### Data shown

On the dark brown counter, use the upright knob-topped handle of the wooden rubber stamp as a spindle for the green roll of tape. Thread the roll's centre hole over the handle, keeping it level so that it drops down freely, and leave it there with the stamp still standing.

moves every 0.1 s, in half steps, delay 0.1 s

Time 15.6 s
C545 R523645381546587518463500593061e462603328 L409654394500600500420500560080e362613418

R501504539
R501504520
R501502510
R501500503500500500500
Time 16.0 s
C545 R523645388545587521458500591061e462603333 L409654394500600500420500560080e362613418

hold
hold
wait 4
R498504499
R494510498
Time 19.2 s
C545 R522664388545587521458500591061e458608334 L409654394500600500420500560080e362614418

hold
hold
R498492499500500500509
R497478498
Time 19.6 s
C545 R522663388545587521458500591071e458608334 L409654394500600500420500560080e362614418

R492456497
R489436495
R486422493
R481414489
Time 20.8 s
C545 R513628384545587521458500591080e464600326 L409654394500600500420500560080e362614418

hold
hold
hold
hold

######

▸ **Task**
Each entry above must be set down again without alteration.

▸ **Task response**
On the dark brown counter, use the upright knob-topped handle of the wooden rubber stamp as a spindle for the green roll of tape. Thread the roll's centre hole over the handle, keeping it level so that it drops down freely, and leave it there with the stamp still standing.

moves every 0.1 s, in half steps, delay 0.1 s

Time 15.6 s
C545 R523645381546587518463500593061e462603328 L409654394500600500420500560080e362613418

R501504539
R501504520
R501502510
R501500503500500500500
Time 16.0 s
C545 R523645388545587521458500591061e462603333 L409654394500600500420500560080e362613418

hold
hold
wait 4
R498504499
R494510498
Time 19.2 s
C545 R522664388545587521458500591061e458608334 L409654394500600500420500560080e362614418

hold
hold
R498492499500500500509
R497478498
Time 19.6 s
C545 R522663388545587521458500591071e458608334 L409654394500600500420500560080e362614418

R492456497
R489436495
R486422493
R481414489
Time 20.8 s
C545 R513628384545587521458500591080e464600326 L409654394500600500420500560080e362614418

hold
hold
hold
hold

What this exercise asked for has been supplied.